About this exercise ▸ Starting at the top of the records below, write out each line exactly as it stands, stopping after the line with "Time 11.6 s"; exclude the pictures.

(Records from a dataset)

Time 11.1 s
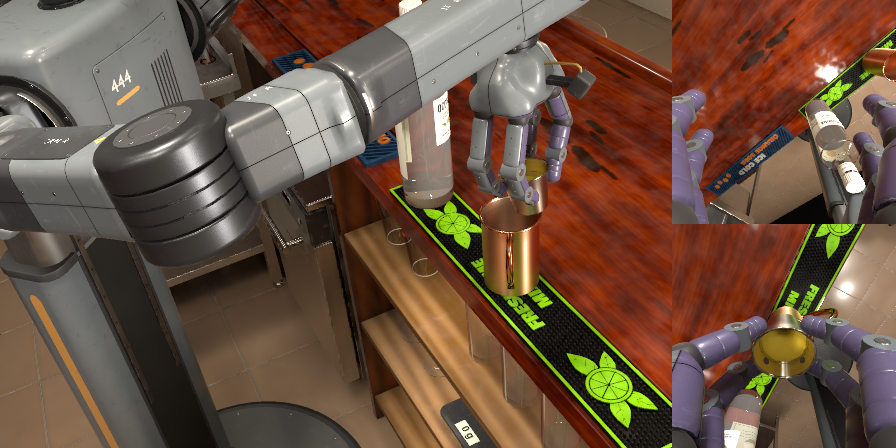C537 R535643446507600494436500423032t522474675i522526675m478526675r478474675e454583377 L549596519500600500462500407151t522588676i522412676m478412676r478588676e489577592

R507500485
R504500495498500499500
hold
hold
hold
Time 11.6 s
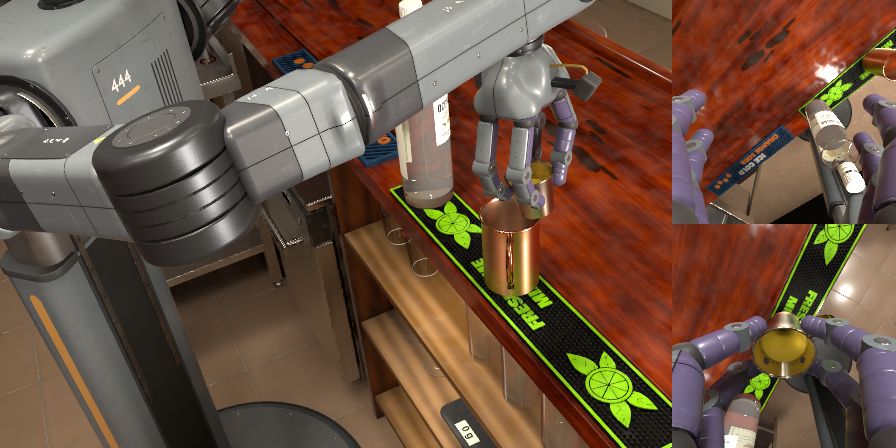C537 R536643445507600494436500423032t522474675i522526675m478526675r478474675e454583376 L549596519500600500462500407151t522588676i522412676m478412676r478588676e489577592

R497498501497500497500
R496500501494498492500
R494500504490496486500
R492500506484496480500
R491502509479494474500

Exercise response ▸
Time 11.1 s
C537 R535643446507600494436500423032t522474675i522526675m478526675r478474675e454583377 L549596519500600500462500407151t522588676i522412676m478412676r478588676e489577592

R507500485
R504500495498500499500
hold
hold
hold
Time 11.6 s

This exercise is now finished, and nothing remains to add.